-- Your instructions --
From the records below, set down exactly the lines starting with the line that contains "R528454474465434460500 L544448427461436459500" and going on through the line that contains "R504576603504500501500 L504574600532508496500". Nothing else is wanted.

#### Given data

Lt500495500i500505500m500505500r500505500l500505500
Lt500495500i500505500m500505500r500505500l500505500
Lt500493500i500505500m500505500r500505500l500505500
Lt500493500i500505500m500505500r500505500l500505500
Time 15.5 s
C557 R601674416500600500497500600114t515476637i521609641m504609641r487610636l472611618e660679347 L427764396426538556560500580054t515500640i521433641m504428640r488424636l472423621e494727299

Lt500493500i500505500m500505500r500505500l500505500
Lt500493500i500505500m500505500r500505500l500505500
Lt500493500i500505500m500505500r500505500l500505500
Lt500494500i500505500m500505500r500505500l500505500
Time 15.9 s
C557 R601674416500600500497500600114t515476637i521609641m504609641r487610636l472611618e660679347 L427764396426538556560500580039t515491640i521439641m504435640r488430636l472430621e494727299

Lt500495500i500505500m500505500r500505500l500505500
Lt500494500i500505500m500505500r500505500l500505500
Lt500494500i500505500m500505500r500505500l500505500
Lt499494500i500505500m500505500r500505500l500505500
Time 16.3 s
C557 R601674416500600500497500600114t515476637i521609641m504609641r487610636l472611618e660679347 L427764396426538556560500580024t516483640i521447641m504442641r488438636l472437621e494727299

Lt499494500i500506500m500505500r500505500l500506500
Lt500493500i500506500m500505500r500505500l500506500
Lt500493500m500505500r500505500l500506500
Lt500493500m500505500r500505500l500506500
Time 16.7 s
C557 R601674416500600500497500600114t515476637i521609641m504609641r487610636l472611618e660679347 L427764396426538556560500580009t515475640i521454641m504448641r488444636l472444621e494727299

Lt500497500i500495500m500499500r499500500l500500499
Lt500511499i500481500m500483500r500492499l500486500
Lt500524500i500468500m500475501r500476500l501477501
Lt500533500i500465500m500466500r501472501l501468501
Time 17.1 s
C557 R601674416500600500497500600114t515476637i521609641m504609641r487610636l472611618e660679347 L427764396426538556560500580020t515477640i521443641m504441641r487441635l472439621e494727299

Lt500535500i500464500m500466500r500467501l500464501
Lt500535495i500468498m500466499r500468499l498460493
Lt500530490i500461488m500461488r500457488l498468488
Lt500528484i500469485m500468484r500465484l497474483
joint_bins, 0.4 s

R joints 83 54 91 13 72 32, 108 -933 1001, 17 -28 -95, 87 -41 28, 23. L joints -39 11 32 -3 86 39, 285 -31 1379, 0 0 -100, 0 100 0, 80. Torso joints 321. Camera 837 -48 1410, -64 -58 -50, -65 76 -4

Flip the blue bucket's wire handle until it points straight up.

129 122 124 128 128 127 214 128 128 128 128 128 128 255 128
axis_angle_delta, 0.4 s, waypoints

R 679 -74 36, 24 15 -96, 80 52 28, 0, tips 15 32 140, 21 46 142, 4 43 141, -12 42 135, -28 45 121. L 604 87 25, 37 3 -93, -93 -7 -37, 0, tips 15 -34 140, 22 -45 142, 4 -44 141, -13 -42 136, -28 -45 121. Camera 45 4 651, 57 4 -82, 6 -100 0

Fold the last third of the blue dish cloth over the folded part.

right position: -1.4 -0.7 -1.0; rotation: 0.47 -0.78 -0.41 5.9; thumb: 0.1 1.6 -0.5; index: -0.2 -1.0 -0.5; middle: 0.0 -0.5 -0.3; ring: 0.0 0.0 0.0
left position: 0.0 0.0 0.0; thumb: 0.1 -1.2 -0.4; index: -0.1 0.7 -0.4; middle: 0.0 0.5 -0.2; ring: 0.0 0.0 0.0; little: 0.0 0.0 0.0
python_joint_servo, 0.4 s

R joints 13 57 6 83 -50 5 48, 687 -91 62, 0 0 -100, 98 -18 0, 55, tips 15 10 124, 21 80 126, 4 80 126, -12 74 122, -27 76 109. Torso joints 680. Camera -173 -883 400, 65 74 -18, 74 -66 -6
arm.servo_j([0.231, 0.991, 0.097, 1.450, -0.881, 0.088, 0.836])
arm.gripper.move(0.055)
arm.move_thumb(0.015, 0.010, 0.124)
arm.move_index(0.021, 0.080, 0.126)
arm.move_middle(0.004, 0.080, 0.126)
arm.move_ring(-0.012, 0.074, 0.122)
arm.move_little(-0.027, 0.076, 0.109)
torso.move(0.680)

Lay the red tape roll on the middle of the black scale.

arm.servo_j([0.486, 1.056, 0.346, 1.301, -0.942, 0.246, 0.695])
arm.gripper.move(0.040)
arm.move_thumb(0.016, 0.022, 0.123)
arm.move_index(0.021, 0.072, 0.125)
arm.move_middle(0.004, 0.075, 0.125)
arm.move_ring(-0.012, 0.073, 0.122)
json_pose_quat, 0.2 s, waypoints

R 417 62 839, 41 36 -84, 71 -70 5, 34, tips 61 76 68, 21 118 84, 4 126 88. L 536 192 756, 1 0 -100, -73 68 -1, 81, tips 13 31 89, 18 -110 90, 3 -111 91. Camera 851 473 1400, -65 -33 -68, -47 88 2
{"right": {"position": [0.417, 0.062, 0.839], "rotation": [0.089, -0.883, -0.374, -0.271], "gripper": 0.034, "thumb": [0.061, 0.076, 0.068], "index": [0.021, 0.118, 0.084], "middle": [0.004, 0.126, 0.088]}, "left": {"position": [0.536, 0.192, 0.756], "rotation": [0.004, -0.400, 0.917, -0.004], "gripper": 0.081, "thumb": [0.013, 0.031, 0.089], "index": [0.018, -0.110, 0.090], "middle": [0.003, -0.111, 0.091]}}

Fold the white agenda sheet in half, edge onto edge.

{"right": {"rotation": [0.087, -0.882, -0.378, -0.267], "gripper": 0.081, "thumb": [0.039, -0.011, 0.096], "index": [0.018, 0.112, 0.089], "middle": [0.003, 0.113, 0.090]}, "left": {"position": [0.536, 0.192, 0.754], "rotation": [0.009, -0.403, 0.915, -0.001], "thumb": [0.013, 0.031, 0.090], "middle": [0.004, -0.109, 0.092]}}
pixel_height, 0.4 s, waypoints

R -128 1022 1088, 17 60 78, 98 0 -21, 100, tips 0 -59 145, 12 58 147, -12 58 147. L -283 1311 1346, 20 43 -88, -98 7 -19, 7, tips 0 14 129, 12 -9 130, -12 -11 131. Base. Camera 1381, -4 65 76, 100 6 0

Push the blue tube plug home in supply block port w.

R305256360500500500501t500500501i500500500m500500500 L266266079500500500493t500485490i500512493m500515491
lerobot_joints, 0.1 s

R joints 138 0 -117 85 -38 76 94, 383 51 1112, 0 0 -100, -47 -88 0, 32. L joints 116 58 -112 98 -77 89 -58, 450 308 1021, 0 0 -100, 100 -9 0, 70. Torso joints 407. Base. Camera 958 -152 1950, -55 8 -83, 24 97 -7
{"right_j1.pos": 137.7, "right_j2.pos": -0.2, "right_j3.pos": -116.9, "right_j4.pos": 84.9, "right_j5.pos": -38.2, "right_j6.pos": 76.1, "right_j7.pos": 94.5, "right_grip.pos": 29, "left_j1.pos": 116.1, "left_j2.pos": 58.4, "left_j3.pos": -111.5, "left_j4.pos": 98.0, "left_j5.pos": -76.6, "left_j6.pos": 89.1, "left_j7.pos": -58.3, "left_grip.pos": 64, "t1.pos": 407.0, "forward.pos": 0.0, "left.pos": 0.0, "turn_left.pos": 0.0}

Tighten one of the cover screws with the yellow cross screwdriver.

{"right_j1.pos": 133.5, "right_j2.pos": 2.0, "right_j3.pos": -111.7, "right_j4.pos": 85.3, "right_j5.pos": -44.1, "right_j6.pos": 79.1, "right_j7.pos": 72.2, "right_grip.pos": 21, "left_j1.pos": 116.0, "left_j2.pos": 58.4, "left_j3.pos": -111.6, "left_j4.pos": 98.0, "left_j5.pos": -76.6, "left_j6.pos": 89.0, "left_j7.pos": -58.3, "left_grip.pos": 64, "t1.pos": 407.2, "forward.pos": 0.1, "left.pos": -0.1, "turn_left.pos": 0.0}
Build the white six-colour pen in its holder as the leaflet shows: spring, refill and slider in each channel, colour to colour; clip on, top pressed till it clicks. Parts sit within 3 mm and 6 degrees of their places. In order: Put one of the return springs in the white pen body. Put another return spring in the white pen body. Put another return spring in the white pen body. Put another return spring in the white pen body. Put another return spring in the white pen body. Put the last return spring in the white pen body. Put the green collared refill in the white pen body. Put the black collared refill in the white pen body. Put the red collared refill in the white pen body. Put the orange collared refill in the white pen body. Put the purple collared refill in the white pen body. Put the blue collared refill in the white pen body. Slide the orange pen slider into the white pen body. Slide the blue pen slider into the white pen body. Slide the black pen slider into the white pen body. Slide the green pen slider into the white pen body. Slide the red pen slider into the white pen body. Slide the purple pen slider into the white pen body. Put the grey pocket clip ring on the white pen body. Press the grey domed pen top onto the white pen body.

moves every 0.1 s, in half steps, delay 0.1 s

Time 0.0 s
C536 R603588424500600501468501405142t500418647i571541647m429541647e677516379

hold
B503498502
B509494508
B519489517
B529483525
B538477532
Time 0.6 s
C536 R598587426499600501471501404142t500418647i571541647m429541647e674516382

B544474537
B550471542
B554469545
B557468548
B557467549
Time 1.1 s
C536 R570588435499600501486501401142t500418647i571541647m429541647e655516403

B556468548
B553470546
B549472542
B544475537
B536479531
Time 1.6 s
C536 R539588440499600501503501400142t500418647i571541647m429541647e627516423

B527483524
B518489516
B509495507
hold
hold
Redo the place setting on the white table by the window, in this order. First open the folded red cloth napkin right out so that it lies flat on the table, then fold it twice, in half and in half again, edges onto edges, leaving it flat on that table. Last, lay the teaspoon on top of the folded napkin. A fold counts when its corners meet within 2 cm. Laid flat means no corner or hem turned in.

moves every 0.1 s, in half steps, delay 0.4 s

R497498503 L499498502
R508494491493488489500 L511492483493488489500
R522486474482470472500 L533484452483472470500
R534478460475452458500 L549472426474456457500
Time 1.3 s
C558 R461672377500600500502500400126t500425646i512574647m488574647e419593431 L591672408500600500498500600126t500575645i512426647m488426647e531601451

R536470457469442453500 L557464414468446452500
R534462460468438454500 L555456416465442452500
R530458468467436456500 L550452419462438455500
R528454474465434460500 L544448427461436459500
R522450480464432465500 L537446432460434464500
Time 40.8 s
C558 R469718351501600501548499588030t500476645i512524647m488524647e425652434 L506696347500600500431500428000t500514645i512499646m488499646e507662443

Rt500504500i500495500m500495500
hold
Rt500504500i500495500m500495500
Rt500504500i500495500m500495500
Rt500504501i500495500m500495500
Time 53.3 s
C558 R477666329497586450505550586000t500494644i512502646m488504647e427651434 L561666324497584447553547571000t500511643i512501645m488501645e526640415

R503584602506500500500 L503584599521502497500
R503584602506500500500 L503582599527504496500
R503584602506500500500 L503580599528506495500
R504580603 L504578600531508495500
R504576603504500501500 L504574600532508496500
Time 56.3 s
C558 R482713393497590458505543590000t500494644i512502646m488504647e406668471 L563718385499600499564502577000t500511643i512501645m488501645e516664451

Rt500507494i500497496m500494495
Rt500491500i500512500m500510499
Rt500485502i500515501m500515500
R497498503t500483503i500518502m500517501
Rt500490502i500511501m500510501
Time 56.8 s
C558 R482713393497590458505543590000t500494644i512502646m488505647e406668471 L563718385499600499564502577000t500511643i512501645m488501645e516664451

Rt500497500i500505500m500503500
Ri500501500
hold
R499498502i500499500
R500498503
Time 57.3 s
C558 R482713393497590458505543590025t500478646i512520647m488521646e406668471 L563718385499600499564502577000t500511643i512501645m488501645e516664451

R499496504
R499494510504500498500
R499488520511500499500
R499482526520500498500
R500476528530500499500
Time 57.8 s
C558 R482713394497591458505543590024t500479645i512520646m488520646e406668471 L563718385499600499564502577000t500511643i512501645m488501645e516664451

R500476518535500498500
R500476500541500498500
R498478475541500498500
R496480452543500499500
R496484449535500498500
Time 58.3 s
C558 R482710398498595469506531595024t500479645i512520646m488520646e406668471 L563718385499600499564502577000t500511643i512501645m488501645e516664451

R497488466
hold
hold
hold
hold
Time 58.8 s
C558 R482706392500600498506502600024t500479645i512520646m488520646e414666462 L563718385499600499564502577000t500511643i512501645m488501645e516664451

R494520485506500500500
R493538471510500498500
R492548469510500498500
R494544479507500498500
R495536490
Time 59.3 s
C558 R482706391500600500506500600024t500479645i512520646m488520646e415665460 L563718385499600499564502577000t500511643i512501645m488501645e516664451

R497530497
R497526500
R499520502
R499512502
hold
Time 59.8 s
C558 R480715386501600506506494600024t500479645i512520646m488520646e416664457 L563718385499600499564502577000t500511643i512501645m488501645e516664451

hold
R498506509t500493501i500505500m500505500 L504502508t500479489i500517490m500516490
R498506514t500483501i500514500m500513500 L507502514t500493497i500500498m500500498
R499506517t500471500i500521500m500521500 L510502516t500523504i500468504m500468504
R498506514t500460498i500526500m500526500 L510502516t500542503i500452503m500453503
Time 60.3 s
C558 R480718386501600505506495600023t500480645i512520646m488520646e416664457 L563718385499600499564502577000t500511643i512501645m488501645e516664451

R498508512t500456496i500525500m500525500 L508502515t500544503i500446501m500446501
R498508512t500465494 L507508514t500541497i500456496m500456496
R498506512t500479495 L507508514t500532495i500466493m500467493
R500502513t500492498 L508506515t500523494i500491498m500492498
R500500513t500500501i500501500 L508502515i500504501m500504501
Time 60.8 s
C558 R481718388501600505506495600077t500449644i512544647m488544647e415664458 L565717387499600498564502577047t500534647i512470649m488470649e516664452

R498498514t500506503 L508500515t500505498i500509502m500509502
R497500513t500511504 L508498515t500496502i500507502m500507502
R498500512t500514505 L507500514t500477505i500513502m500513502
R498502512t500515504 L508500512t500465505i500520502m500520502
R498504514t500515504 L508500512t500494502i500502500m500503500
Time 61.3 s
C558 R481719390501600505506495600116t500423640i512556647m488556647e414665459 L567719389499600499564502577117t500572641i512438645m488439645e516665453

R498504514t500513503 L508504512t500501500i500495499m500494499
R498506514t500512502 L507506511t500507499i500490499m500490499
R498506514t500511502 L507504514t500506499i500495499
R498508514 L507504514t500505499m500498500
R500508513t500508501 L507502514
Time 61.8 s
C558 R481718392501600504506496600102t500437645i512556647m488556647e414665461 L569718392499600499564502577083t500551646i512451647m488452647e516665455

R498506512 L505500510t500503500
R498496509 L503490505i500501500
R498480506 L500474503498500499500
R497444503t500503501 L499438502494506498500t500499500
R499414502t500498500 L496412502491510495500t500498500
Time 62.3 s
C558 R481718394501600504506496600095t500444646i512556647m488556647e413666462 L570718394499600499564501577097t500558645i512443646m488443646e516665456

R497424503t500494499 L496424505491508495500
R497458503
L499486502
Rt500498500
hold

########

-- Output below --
R528454474465434460500 L544448427461436459500
R522450480464432465500 L537446432460434464500
Time 40.8 s
C558 R469718351501600501548499588030t500476645i512524647m488524647e425652434 L506696347500600500431500428000t500514645i512499646m488499646e507662443

Rt500504500i500495500m500495500
hold
Rt500504500i500495500m500495500
Rt500504500i500495500m500495500
Rt500504501i500495500m500495500
Time 53.3 s
C558 R477666329497586450505550586000t500494644i512502646m488504647e427651434 L561666324497584447553547571000t500511643i512501645m488501645e526640415

R503584602506500500500 L503584599521502497500
R503584602506500500500 L503582599527504496500
R503584602506500500500 L503580599528506495500
R504580603 L504578600531508495500
R504576603504500501500 L504574600532508496500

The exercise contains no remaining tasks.